Cycle - Régionalisme et cosmopolitisme |
Mythologizing, Archaizing, and Localizing: Royal Glory and the Tenkasi Pandyas
Leslie C. ORR
[salle 638, 190-198 avenue de France, 75013 Paris]
A family of rulers claiming descent from the Pandya dynasty of Madurai established themselves in the mid-14th century in Tenkasi, 100 miles to the southwest of Madurai in the highlands near the Kerala border. This presentation is an exploration of the means through which this obscure dynasty, with its limited territory, constructed an image of sovereignty and created a Pandya legacy for itself.

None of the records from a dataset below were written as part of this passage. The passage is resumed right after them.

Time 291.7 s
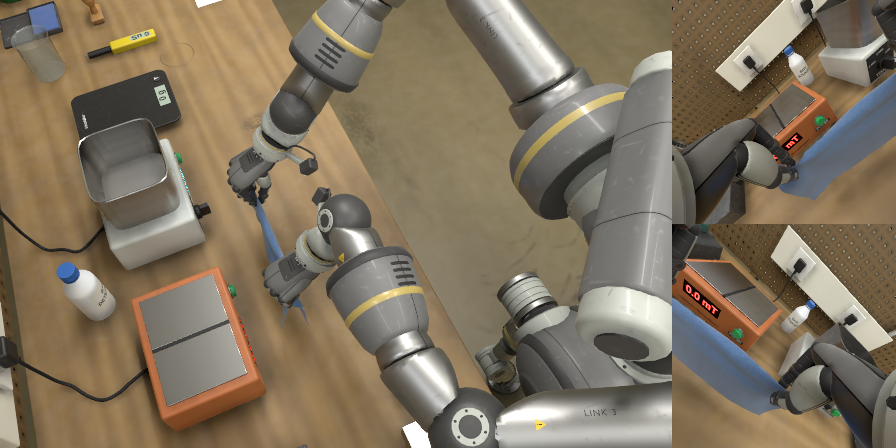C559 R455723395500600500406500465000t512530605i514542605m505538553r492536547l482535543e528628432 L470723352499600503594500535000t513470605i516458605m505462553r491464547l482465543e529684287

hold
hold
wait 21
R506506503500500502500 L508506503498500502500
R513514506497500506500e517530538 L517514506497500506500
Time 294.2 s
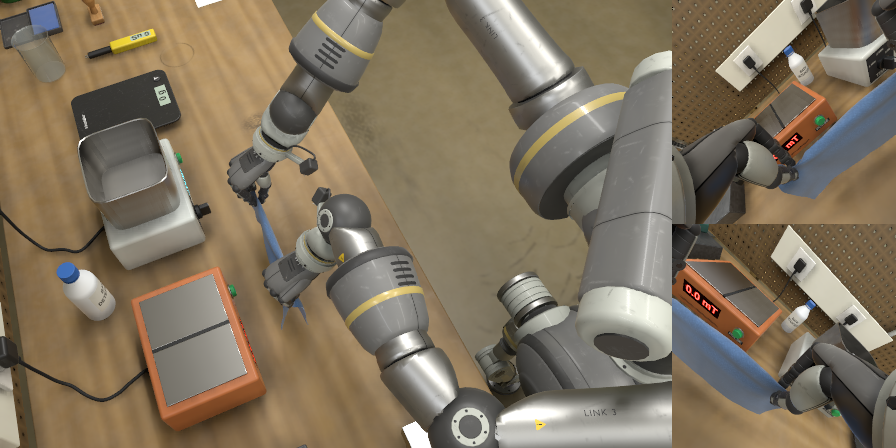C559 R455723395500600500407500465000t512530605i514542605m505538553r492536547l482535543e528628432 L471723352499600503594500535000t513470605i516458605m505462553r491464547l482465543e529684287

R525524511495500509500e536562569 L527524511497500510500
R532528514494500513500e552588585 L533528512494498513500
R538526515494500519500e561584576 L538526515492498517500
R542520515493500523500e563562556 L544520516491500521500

These kings re-used the royal eulogies of the Pandyas of the 12th and 13th centuries. But their genealogies were quite novel, as they claimed a family connection with the legendary Pandyas descended from the goddess Minakshi and Shiva of Madurai. Through temple renovation and patronage, and – in the fifteenth and sixteenth centuries – the building of new temples (some deliberately constructed to look old), the Tenkasi rulers brought to their corner of South India the Saiva gods of the more extensive Pandya territory of the past, and even Lord Siva of Varanasi, who was enshrined at Tenkasi. At the same time, the Tenkasi Pandyas expressed their kinship with these “imported” gods in the forms present in their new local homes.
Identifying on the one hand with a historically great regional power and a popular emergent South Indian Saiva mythology – and even a pan-Indian Saiva ethos – and, on the other hand, grounding these elements of grandeur and antiquity in a highly localized and particularized context, the Tenkasi Pandyas provide an important illustration of the complex interplay between the local and the cosmopolitan.